Biochar, a carbon-rich co-product derived from the pyrolysis of biomass for fuel for energy production, often exhibits beneficial chemical and physical properties when added to soils and soilless substrates. Research into the use of biochar to improve plant productivity and growth has increased over the past decade. Much of this research has been done in controlled environments, and often these experiments focus on using biochar as an alternative to sphagnum peat, or on how biochar affects plants grown in soil. Few studies have investigated biochar's effects on a specific plant in both greenhouse and field production, and from seed to harvest. The objective of this research was to explore the possibility of using biochar in both the transplant and field production of bell pepper Capsicum annuum L.

In the transplant experiment using a randomized split-plot design biochar was mixed in a retail substrate (Jiffy Mix® Growers Choice #901, Lorain, OH. Biochar was added to Jiffy Mix® at rates of 0%, 20%, 40%, 60%, and 80% (w/w). Bell pepper var. `Paladin' was direct-seeded and grown 53 days in cell-flat sizes of 50, 72, and 98 at each of the five levels of biochar addition. In the field experiment biochar was incorporated into a Clarion loam and an Anthrosol consisting of sand and pea gravel at the rates of 0 kg^.m^-2 (control), 1.1, 2.2, and 4.5 kg^.m^-2 in 2012. Bell peppers were then grown on black plastic mulch and bare soil beds for two seasons.

Pepper seed germination increased as compared to the control in the 50- and 72- cell-trays with additions of 20%, 40%, and 60% biochar; however, biochar had no effect on germination in the 98-cell-tray. Plant height and dry weight were reduced as the biochar percentage increased, and as cell size decreased. Height and dry weight, measured at 53 days, decreased at differing rates within both factors, showing less variation between biochar treatments in the 98-cell-flat and less variation between cell volumes at the 80% biochar treatment level. Indirect estimate of chlorophyll using SPAD readings showed similar trends to the height and dry weight. Nitrate-N in the substrate was reduced by the end of the experiment except in the 60% and 80% biochar mixes, which had more nitrates at 53 days after planting.
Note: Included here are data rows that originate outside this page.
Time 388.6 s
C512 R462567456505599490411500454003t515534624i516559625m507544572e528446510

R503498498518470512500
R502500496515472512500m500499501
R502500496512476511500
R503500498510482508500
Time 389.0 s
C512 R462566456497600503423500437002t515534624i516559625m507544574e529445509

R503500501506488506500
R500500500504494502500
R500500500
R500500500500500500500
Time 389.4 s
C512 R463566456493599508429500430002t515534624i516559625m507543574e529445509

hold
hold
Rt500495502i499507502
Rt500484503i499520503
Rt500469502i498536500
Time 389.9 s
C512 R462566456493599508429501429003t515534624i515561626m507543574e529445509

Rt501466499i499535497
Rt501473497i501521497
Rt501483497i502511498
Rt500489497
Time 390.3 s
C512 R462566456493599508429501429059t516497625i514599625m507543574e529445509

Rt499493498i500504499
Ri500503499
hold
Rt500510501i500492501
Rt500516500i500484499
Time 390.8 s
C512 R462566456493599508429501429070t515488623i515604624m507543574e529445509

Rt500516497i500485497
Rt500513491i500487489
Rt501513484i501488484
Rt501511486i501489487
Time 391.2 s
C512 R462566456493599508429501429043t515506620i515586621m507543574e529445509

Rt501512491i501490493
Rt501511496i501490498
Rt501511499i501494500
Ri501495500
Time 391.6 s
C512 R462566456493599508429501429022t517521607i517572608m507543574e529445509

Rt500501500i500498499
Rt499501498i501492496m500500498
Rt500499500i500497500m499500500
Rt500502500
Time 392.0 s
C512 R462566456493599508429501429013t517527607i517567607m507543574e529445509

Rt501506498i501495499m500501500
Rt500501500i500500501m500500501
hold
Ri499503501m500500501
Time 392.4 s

Field trial results indicated biochar did not increase marketable fruit production in either soil type. Biochar did, however, affect leaf chlorophyll content in both fields, although not in the same year. Biochar decreased extractable NO₃–N in both fields (2012). Potassium concentrations were increased in the Clarion loam field both years. Biochar also decreased the amount of nitrate that was leached from the root zone into lysimeters in Clarion loam (2012) and sand Anthrosol (2013). Reductions in leaf chlorophyll content were seen in the same field in the same years as reductions in the nitrates leached from the root zone were seen. Our results indicated that biochar can be added to commercial soilless substrate at rates up to 40% without detrimental effects on pepper transplant production. We also concluded that additions of biochar up to 4.5 kg^.m^-2 are possible without causing losses in production; however productivity was not increased, so growers may have difficulty justifying the extra expense associated with biochar application. Our results also suggest that nitrates may be a concern when higher rates of biochar are added. This indicates that adding biochar to soils with the express purpose of sequestering carbon is possible, but more work should be done to insure no losses in productivity are seen.